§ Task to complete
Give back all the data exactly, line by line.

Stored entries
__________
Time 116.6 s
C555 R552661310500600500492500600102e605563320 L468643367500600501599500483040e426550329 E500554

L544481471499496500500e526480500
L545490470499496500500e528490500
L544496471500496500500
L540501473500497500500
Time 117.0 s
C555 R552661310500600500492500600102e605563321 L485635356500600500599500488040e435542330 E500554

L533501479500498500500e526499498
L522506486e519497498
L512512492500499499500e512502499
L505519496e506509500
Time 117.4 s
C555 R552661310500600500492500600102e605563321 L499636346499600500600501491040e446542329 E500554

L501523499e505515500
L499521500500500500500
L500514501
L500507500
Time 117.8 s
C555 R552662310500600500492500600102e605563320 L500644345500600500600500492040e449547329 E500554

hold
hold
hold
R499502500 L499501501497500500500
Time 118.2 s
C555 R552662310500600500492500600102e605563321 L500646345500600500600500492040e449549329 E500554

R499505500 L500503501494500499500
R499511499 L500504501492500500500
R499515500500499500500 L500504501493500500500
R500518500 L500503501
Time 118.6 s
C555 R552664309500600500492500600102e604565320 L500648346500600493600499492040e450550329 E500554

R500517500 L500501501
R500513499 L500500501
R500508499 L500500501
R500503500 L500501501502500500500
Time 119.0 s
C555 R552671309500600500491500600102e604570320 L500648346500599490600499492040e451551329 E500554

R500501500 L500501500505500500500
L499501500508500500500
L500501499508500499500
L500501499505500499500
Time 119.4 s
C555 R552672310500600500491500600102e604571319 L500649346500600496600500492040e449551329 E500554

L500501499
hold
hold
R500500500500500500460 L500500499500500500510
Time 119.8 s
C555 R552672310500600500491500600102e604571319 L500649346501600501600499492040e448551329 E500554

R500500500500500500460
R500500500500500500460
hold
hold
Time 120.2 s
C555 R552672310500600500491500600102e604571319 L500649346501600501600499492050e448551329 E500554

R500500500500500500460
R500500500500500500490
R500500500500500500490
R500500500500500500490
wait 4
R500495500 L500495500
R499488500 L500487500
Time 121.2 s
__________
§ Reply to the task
Time 116.6 s
C555 R552661310500600500492500600102e605563320 L468643367500600501599500483040e426550329 E500554

L544481471499496500500e526480500
L545490470499496500500e528490500
L544496471500496500500
L540501473500497500500
Time 117.0 s
C555 R552661310500600500492500600102e605563321 L485635356500600500599500488040e435542330 E500554

L533501479500498500500e526499498
L522506486e519497498
L512512492500499499500e512502499
L505519496e506509500
Time 117.4 s
C555 R552661310500600500492500600102e605563321 L499636346499600500600501491040e446542329 E500554

L501523499e505515500
L499521500500500500500
L500514501
L500507500
Time 117.8 s
C555 R552662310500600500492500600102e605563320 L500644345500600500600500492040e449547329 E500554

hold
hold
hold
R499502500 L499501501497500500500
Time 118.2 s
C555 R552662310500600500492500600102e605563321 L500646345500600500600500492040e449549329 E500554

R499505500 L500503501494500499500
R499511499 L500504501492500500500
R499515500500499500500 L500504501493500500500
R500518500 L500503501
Time 118.6 s
C555 R552664309500600500492500600102e604565320 L500648346500600493600499492040e450550329 E500554

R500517500 L500501501
R500513499 L500500501
R500508499 L500500501
R500503500 L500501501502500500500
Time 119.0 s
C555 R552671309500600500491500600102e604570320 L500648346500599490600499492040e451551329 E500554

R500501500 L500501500505500500500
L499501500508500500500
L500501499508500499500
L500501499505500499500
Time 119.4 s
C555 R552672310500600500491500600102e604571319 L500649346500600496600500492040e449551329 E500554

L500501499
hold
hold
R500500500500500500460 L500500499500500500510
Time 119.8 s
C555 R552672310500600500491500600102e604571319 L500649346501600501600499492040e448551329 E500554

R500500500500500500460
R500500500500500500460
hold
hold
Time 120.2 s
C555 R552672310500600500491500600102e604571319 L500649346501600501600499492050e448551329 E500554

R500500500500500500460
R500500500500500500490
R500500500500500500490
R500500500500500500490
wait 4
R500495500 L500495500
R499488500 L500487500
Time 121.2 s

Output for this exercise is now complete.